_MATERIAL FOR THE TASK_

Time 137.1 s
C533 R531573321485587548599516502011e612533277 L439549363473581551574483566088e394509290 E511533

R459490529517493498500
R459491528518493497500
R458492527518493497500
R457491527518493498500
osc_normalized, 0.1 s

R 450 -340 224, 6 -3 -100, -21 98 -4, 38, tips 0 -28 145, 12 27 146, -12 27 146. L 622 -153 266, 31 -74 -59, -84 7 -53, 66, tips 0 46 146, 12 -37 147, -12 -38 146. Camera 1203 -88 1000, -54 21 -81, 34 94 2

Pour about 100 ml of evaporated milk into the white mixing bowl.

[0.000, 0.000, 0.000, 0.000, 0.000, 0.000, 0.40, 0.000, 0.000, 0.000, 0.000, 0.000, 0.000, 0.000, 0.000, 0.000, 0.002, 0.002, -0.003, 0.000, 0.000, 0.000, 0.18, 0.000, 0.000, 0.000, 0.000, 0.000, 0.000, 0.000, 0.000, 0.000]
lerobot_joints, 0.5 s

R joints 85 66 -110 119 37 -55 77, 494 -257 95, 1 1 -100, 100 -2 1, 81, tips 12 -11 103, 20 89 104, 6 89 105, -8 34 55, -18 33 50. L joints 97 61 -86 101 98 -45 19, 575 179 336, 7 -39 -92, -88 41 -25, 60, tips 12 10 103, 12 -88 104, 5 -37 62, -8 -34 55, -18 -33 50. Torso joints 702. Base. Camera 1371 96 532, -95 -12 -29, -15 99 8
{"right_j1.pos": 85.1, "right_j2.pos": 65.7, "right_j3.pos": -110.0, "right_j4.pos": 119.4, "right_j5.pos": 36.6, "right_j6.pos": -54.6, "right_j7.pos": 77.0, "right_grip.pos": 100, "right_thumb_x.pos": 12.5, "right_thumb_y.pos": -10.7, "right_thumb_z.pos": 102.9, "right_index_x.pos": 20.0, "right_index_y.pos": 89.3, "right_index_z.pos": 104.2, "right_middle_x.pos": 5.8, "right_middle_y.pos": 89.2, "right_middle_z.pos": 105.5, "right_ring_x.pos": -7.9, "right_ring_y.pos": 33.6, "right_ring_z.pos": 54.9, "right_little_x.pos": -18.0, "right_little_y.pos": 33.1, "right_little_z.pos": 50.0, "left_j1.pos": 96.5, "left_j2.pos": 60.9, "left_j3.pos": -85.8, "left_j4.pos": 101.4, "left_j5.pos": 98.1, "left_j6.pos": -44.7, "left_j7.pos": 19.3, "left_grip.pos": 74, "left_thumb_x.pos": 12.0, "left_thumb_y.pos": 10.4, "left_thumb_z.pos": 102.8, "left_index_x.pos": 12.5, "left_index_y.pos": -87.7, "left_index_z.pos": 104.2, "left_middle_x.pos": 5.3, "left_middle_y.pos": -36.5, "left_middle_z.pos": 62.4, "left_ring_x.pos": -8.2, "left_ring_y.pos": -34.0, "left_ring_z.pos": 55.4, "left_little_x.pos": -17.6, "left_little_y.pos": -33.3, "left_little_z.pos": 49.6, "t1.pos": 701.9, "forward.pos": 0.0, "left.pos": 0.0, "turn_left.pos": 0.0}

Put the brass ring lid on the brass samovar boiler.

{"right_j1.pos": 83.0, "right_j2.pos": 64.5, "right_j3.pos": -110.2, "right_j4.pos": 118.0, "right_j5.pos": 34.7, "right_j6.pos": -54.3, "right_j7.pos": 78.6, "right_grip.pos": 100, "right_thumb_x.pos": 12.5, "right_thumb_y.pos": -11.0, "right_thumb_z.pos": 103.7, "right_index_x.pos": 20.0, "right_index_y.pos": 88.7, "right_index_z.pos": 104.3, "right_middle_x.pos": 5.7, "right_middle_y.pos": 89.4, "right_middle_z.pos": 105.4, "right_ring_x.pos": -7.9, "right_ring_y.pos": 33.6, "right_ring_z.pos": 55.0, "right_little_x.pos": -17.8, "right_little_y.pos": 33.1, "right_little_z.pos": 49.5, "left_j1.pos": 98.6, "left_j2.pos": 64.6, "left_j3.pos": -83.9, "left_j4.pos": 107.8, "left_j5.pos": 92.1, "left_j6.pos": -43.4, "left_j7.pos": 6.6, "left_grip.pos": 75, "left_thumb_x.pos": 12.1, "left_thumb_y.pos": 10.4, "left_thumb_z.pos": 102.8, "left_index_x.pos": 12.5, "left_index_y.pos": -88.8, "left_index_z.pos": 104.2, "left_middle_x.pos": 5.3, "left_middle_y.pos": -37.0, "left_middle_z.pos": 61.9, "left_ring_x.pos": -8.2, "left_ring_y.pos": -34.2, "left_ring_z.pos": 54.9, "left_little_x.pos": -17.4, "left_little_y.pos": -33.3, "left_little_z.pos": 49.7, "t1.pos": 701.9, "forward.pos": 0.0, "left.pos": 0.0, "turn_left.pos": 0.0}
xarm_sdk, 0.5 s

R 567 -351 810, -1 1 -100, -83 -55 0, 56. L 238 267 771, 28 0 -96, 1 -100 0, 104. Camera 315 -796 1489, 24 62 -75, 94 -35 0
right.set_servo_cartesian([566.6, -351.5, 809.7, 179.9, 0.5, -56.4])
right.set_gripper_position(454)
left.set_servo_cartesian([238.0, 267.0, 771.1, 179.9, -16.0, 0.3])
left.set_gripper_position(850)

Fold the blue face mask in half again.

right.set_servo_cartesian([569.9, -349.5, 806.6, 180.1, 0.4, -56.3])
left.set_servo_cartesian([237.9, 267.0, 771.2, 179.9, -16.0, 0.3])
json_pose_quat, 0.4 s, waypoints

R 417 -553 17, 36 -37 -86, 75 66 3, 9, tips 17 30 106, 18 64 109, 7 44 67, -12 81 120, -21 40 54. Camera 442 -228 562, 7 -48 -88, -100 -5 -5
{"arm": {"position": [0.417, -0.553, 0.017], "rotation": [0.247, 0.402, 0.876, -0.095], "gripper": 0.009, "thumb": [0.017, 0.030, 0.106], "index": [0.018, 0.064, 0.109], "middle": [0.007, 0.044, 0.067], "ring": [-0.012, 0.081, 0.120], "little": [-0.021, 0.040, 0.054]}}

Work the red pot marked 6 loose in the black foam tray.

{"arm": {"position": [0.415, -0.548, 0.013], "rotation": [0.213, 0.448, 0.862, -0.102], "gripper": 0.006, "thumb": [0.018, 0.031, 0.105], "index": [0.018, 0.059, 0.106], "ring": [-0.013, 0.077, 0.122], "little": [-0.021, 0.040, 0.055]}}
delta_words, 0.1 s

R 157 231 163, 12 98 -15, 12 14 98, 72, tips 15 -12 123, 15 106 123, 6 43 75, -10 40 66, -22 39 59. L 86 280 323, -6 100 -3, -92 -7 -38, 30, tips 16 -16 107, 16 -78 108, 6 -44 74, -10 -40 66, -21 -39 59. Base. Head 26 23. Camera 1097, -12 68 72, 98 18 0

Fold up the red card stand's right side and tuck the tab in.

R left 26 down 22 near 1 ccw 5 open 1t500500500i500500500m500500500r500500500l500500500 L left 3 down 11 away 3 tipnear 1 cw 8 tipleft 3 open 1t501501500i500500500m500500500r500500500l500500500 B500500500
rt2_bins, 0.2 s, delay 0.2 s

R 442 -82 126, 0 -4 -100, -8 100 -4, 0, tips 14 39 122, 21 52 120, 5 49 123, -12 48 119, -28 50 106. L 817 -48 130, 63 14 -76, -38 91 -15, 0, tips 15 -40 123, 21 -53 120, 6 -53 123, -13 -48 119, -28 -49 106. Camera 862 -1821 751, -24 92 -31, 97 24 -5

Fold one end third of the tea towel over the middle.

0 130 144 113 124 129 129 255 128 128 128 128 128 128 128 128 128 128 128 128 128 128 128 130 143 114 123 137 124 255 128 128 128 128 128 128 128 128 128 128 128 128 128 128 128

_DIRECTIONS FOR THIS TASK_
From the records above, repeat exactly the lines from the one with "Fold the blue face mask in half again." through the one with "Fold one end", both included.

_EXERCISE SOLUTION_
Fold the blue face mask in half again.

right.set_servo_cartesian([569.9, -349.5, 806.6, 180.1, 0.4, -56.3])
left.set_servo_cartesian([237.9, 267.0, 771.2, 179.9, -16.0, 0.3])
json_pose_quat, 0.4 s, waypoints

R 417 -553 17, 36 -37 -86, 75 66 3, 9, tips 17 30 106, 18 64 109, 7 44 67, -12 81 120, -21 40 54. Camera 442 -228 562, 7 -48 -88, -100 -5 -5
{"arm": {"position": [0.417, -0.553, 0.017], "rotation": [0.247, 0.402, 0.876, -0.095], "gripper": 0.009, "thumb": [0.017, 0.030, 0.106], "index": [0.018, 0.064, 0.109], "middle": [0.007, 0.044, 0.067], "ring": [-0.012, 0.081, 0.120], "little": [-0.021, 0.040, 0.054]}}

Work the red pot marked 6 loose in the black foam tray.

{"arm": {"position": [0.415, -0.548, 0.013], "rotation": [0.213, 0.448, 0.862, -0.102], "gripper": 0.006, "thumb": [0.018, 0.031, 0.105], "index": [0.018, 0.059, 0.106], "ring": [-0.013, 0.077, 0.122], "little": [-0.021, 0.040, 0.055]}}
delta_words, 0.1 s

R 157 231 163, 12 98 -15, 12 14 98, 72, tips 15 -12 123, 15 106 123, 6 43 75, -10 40 66, -22 39 59. L 86 280 323, -6 100 -3, -92 -7 -38, 30, tips 16 -16 107, 16 -78 108, 6 -44 74, -10 -40 66, -21 -39 59. Base. Head 26 23. Camera 1097, -12 68 72, 98 18 0

Fold up the red card stand's right side and tuck the tab in.

R left 26 down 22 near 1 ccw 5 open 1t500500500i500500500m500500500r500500500l500500500 L left 3 down 11 away 3 tipnear 1 cw 8 tipleft 3 open 1t501501500i500500500m500500500r500500500l500500500 B500500500
rt2_bins, 0.2 s, delay 0.2 s

R 442 -82 126, 0 -4 -100, -8 100 -4, 0, tips 14 39 122, 21 52 120, 5 49 123, -12 48 119, -28 50 106. L 817 -48 130, 63 14 -76, -38 91 -15, 0, tips 15 -40 123, 21 -53 120, 6 -53 123, -13 -48 119, -28 -49 106. Camera 862 -1821 751, -24 92 -31, 97 24 -5

Fold one end third of the tea towel over the middle.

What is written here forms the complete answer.